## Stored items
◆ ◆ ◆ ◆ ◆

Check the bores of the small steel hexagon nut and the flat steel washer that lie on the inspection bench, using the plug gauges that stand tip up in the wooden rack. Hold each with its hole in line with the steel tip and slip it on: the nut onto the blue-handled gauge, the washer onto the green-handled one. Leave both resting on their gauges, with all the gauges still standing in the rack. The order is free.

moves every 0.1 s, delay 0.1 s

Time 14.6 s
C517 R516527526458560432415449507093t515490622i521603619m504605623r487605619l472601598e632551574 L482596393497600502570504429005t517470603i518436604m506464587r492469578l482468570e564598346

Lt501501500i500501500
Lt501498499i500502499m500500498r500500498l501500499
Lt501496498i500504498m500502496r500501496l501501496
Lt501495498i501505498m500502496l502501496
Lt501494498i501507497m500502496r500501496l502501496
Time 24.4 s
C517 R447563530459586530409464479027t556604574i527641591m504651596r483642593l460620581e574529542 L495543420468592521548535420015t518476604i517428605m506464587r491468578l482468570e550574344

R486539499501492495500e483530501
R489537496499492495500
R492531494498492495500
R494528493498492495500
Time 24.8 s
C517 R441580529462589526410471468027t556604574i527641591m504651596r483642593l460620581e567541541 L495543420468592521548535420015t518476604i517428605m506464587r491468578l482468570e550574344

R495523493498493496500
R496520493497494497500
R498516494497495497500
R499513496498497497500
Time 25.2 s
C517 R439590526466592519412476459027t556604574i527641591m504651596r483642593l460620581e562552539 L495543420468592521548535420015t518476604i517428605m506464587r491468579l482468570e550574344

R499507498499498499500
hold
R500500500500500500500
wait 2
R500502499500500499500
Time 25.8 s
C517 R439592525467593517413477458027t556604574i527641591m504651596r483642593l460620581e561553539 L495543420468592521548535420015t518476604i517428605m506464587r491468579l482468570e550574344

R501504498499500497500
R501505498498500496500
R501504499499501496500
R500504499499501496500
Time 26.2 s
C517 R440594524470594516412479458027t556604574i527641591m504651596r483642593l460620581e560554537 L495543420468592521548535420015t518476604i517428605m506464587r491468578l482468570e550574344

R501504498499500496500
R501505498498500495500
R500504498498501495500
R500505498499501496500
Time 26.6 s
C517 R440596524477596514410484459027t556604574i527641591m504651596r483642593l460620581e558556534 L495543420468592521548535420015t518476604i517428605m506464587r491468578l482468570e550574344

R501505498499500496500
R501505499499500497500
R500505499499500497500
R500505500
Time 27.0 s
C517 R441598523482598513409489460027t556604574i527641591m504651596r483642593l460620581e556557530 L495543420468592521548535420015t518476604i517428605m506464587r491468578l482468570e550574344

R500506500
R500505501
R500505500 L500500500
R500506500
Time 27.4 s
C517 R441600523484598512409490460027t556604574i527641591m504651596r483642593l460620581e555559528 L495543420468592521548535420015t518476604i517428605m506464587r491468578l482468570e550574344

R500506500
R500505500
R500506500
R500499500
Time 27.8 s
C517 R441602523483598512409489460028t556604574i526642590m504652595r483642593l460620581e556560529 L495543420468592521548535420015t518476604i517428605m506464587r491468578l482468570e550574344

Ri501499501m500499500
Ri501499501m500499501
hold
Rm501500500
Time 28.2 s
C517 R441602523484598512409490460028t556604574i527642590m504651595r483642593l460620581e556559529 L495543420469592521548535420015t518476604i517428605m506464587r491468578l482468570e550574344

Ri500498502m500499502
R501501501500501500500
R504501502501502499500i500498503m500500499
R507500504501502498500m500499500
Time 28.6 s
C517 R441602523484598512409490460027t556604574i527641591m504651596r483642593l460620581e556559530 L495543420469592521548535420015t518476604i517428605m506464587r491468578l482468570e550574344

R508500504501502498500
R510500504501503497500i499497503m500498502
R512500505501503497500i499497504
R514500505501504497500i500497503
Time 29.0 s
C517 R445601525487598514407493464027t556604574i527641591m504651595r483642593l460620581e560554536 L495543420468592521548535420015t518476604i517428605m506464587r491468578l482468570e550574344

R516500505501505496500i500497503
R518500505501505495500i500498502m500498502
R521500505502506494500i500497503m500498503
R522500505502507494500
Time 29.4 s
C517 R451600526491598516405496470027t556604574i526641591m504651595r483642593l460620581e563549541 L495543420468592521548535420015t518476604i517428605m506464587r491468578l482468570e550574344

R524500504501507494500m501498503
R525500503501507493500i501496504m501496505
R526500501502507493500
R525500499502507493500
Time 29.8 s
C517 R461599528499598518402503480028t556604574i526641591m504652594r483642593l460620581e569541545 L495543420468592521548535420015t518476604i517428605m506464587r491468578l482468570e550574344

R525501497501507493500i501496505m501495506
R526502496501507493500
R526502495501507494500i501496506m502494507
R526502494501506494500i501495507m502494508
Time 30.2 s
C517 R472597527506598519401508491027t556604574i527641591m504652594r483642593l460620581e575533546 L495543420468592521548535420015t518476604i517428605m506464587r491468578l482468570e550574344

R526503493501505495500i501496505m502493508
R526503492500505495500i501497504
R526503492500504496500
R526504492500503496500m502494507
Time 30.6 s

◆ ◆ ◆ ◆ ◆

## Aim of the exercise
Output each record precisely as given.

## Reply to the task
Check the bores of the small steel hexagon nut and the flat steel washer that lie on the inspection bench, using the plug gauges that stand tip up in the wooden rack. Hold each with its hole in line with the steel tip and slip it on: the nut onto the blue-handled gauge, the washer onto the green-handled one. Leave both resting on their gauges, with all the gauges still standing in the rack. The order is free.

moves every 0.1 s, delay 0.1 s

Time 14.6 s
C517 R516527526458560432415449507093t515490622i521603619m504605623r487605619l472601598e632551574 L482596393497600502570504429005t517470603i518436604m506464587r492469578l482468570e564598346

Lt501501500i500501500
Lt501498499i500502499m500500498r500500498l501500499
Lt501496498i500504498m500502496r500501496l501501496
Lt501495498i501505498m500502496l502501496
Lt501494498i501507497m500502496r500501496l502501496
Time 24.4 s
C517 R447563530459586530409464479027t556604574i527641591m504651596r483642593l460620581e574529542 L495543420468592521548535420015t518476604i517428605m506464587r491468578l482468570e550574344

R486539499501492495500e483530501
R489537496499492495500
R492531494498492495500
R494528493498492495500
Time 24.8 s
C517 R441580529462589526410471468027t556604574i527641591m504651596r483642593l460620581e567541541 L495543420468592521548535420015t518476604i517428605m506464587r491468578l482468570e550574344

R495523493498493496500
R496520493497494497500
R498516494497495497500
R499513496498497497500
Time 25.2 s
C517 R439590526466592519412476459027t556604574i527641591m504651596r483642593l460620581e562552539 L495543420468592521548535420015t518476604i517428605m506464587r491468579l482468570e550574344

R499507498499498499500
hold
R500500500500500500500
wait 2
R500502499500500499500
Time 25.8 s
C517 R439592525467593517413477458027t556604574i527641591m504651596r483642593l460620581e561553539 L495543420468592521548535420015t518476604i517428605m506464587r491468579l482468570e550574344

R501504498499500497500
R501505498498500496500
R501504499499501496500
R500504499499501496500
Time 26.2 s
C517 R440594524470594516412479458027t556604574i527641591m504651596r483642593l460620581e560554537 L495543420468592521548535420015t518476604i517428605m506464587r491468578l482468570e550574344

R501504498499500496500
R501505498498500495500
R500504498498501495500
R500505498499501496500
Time 26.6 s
C517 R440596524477596514410484459027t556604574i527641591m504651596r483642593l460620581e558556534 L495543420468592521548535420015t518476604i517428605m506464587r491468578l482468570e550574344

R501505498499500496500
R501505499499500497500
R500505499499500497500
R500505500
Time 27.0 s
C517 R441598523482598513409489460027t556604574i527641591m504651596r483642593l460620581e556557530 L495543420468592521548535420015t518476604i517428605m506464587r491468578l482468570e550574344

R500506500
R500505501
R500505500 L500500500
R500506500
Time 27.4 s
C517 R441600523484598512409490460027t556604574i527641591m504651596r483642593l460620581e555559528 L495543420468592521548535420015t518476604i517428605m506464587r491468578l482468570e550574344

R500506500
R500505500
R500506500
R500499500
Time 27.8 s
C517 R441602523483598512409489460028t556604574i526642590m504652595r483642593l460620581e556560529 L495543420468592521548535420015t518476604i517428605m506464587r491468578l482468570e550574344

Ri501499501m500499500
Ri501499501m500499501
hold
Rm501500500
Time 28.2 s
C517 R441602523484598512409490460028t556604574i527642590m504651595r483642593l460620581e556559529 L495543420469592521548535420015t518476604i517428605m506464587r491468578l482468570e550574344

Ri500498502m500499502
R501501501500501500500
R504501502501502499500i500498503m500500499
R507500504501502498500m500499500
Time 28.6 s
C517 R441602523484598512409490460027t556604574i527641591m504651596r483642593l460620581e556559530 L495543420469592521548535420015t518476604i517428605m506464587r491468578l482468570e550574344

R508500504501502498500
R510500504501503497500i499497503m500498502
R512500505501503497500i499497504
R514500505501504497500i500497503
Time 29.0 s
C517 R445601525487598514407493464027t556604574i527641591m504651595r483642593l460620581e560554536 L495543420468592521548535420015t518476604i517428605m506464587r491468578l482468570e550574344

R516500505501505496500i500497503
R518500505501505495500i500498502m500498502
R521500505502506494500i500497503m500498503
R522500505502507494500
Time 29.4 s
C517 R451600526491598516405496470027t556604574i526641591m504651595r483642593l460620581e563549541 L495543420468592521548535420015t518476604i517428605m506464587r491468578l482468570e550574344

R524500504501507494500m501498503
R525500503501507493500i501496504m501496505
R526500501502507493500
R525500499502507493500
Time 29.8 s
C517 R461599528499598518402503480028t556604574i526641591m504652594r483642593l460620581e569541545 L495543420468592521548535420015t518476604i517428605m506464587r491468578l482468570e550574344

R525501497501507493500i501496505m501495506
R526502496501507493500
R526502495501507494500i501496506m502494507
R526502494501506494500i501495507m502494508
Time 30.2 s
C517 R472597527506598519401508491027t556604574i527641591m504652594r483642593l460620581e575533546 L495543420468592521548535420015t518476604i517428605m506464587r491468578l482468570e550574344

R526503493501505495500i501496505m502493508
R526503492500505495500i501497504
R526503492500504496500
R526504492500503496500m502494507
Time 30.6 s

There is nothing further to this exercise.